French Bishop and Cardinal

François-Désiré Mathieu (27 May 1839, Einville-au-Jard, Meurthe-et-Moselle – 26 October 1908, London) was a French Bishop and Cardinal.

==Biography==
He made his studies in the diocesan school and the seminary of the Diocese of Nancy, and was ordained priest in 1863. He was engaged successively as professor in the school (petit séminaire) of Pont-à-Mousson, chaplain to the Dominicanesses at Nancy (1879), and parish priest of Saint-Martin at Pont-à-Mousson (1890). Meanwhile, he had won the Degree of Doctor of Letters with a Latin and a French thesis, the latter being honoured with a prize from the Académie française for two years.

On 3 January 1893, he was nominated to the Bishopric of Angers, was preconized on 19 January, and consecrated on 20 March. He succeeded Charles Émile Freppel, one of the most remarkable bishops of his time, and set himself to maintain all his predecessor's good works. To these he added the work of facilitating the education of poor children destined for the priesthood. He inaugurated the same enterprise in the Diocese of Toulouse, to which he was transferred three years later (30 May 1896) by a formal order of Pope Leo XIII. In his new see he laboured, in accordance with the views of this pontiff, to rally Catholics to the French Government.

With this aim he wrote the Devoir des catholiques, an episcopal charge which attracted wide attention and earned for him the pope's congratulations.
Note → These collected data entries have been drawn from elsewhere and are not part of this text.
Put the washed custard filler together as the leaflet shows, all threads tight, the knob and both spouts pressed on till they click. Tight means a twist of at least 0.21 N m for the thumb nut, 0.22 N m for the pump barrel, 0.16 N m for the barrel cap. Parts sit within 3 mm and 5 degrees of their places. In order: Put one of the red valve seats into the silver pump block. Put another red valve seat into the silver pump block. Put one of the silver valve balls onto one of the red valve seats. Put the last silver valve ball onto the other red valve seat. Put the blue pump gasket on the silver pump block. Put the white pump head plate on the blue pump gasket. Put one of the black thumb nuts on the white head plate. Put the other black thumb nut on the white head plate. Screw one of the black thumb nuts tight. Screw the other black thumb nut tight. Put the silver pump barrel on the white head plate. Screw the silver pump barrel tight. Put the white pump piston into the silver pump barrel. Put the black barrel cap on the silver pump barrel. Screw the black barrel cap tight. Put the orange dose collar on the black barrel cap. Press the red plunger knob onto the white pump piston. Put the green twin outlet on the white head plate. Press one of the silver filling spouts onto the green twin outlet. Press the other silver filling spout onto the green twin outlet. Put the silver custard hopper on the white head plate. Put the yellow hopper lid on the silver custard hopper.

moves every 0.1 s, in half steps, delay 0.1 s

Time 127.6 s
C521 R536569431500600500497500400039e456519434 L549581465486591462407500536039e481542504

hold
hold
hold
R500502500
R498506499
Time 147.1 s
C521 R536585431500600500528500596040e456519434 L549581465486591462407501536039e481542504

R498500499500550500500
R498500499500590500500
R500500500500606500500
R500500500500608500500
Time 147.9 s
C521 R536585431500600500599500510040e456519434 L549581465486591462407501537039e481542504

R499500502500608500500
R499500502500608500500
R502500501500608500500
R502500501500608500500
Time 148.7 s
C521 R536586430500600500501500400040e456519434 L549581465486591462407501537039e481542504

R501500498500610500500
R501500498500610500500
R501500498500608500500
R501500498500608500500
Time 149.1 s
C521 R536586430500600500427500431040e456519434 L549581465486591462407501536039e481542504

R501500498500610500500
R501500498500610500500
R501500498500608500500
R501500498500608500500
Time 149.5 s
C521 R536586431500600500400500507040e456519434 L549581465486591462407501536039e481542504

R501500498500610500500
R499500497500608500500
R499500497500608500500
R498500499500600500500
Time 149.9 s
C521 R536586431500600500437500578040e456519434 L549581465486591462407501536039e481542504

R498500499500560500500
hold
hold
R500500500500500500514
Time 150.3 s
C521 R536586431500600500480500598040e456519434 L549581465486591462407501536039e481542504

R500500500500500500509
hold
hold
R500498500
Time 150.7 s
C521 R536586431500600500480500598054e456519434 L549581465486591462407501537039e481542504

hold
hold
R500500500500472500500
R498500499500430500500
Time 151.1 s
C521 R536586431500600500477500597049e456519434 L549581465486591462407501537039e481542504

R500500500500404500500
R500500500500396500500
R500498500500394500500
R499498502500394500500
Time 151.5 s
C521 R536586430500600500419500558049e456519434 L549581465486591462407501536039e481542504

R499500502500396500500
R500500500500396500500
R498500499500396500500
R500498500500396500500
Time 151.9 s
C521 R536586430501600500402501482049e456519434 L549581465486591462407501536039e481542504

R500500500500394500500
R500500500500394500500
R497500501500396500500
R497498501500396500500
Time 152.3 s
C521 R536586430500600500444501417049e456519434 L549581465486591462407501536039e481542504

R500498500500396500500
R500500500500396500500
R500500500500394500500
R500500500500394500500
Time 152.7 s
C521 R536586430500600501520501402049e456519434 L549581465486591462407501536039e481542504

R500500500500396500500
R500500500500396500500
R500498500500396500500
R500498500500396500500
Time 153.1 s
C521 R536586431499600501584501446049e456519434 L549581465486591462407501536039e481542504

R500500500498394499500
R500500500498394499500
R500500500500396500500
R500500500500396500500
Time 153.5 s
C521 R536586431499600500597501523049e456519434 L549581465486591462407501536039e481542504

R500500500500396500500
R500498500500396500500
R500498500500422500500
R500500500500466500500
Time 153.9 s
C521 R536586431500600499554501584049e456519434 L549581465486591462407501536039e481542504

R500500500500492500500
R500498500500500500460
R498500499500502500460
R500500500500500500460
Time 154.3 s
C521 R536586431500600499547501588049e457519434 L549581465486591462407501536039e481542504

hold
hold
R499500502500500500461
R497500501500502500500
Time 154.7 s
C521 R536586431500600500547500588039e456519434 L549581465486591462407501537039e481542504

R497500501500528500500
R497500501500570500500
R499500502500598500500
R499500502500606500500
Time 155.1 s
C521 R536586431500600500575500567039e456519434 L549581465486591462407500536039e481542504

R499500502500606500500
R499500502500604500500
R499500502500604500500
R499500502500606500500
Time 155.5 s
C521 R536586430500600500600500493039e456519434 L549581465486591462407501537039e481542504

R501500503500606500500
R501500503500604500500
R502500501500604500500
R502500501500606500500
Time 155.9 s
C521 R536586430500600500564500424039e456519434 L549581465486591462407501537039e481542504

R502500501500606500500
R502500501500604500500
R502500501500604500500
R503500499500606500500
In addition he was summoned to Rome to be a cardinal at the curia (19 June 1899).

Having resigned the See of Toulouse (14 December 1899), his activities were thenceforward absorbed in the work of the Roman congregations and some secret diplomatic negotiations. Nevertheless, he found leisure to write on the Concordat of 1801 and the conclave of 1903.

In 1907 he was admitted to the Académie française with a discourse which attracted much notice. Death came to him unexpectedly next year in London, whither he had gone to assist at the Eucharistic Congress.

==Works==

Under a somewhat commonplace exterior he had an inquiring mind. His works include;

- "De Joannis abbatis Gorziensis vita" (Nancy 1878);
- "L'Ancien Régime dans la Province de Lorraine et Barrois" (Paris, 1871; 3rd ed., 1907);
- "Le Concordat de 1801" (Paris, 1903);
- "Les derniers jours de Leon XIII et le conclave de 1903" (Paris, 1904);
- "L'Ancien Régime En Lorraine Et Barrois, d'Après Des Documents Inédits: 1698-1789";
- "Instruction Pastorale de de Monseigneur L'Archeveque de Toulouse sur les Devoirs des Catholiques a l'heure presente et Mandement pour le Careme de l'an de grâce 1897";
- "Oeuvres".

A new edition of his works began to appear in Paris, July, 1910.